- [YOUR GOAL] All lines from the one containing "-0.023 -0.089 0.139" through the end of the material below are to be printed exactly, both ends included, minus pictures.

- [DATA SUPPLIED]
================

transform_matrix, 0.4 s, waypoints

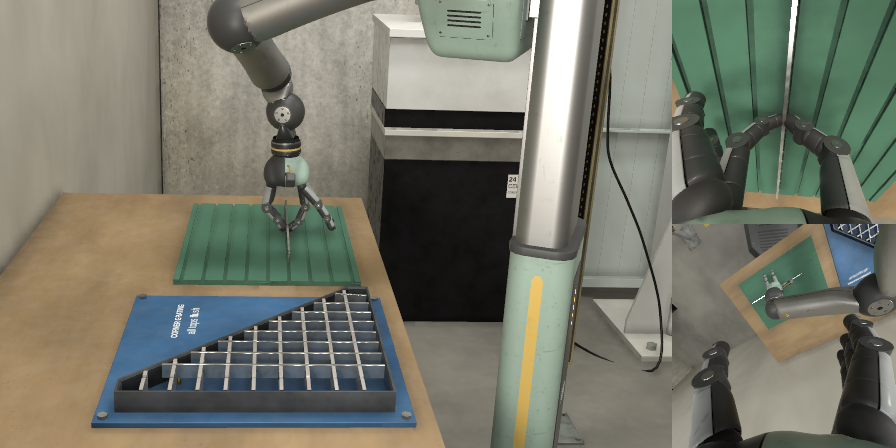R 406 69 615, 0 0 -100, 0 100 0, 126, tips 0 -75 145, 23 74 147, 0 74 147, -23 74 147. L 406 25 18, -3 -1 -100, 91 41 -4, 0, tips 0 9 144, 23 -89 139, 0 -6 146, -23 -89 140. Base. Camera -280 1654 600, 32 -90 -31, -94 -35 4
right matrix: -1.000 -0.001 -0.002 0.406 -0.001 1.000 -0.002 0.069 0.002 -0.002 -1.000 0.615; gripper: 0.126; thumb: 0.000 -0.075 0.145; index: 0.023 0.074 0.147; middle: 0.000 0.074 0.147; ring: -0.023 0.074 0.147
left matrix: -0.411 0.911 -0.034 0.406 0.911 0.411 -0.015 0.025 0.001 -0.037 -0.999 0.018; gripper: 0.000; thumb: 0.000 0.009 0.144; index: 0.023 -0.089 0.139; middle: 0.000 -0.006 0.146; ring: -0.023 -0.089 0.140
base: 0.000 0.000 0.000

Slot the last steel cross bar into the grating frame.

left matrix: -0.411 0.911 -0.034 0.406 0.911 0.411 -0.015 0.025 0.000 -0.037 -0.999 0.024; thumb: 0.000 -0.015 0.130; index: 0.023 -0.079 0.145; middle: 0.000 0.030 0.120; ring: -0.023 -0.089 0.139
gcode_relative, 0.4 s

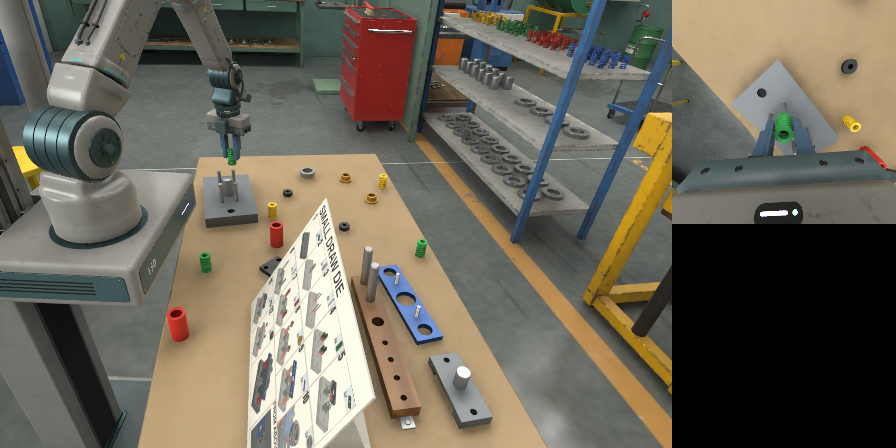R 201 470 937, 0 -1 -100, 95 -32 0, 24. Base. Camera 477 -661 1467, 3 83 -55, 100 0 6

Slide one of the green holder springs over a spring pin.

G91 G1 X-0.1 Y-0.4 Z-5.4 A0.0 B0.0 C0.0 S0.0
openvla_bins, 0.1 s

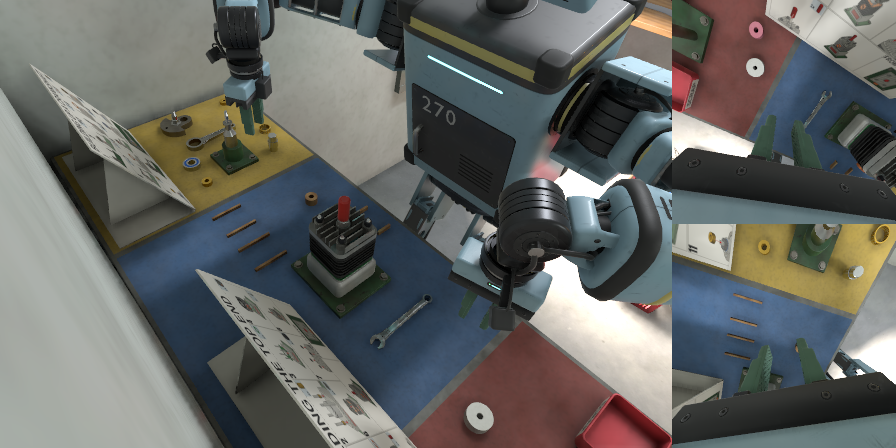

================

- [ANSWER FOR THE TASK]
left matrix: -0.411 0.911 -0.034 0.406 0.911 0.411 -0.015 0.025 0.000 -0.037 -0.999 0.024; thumb: 0.000 -0.015 0.130; index: 0.023 -0.079 0.145; middle: 0.000 0.030 0.120; ring: -0.023 -0.089 0.139
gcode_relative, 0.4 s

R 201 470 937, 0 -1 -100, 95 -32 0, 24. Base. Camera 477 -661 1467, 3 83 -55, 100 0 6

Slide one of the green holder springs over a spring pin.

G91 G1 X-0.1 Y-0.4 Z-5.4 A0.0 B0.0 C0.0 S0.0
openvla_bins, 0.1 s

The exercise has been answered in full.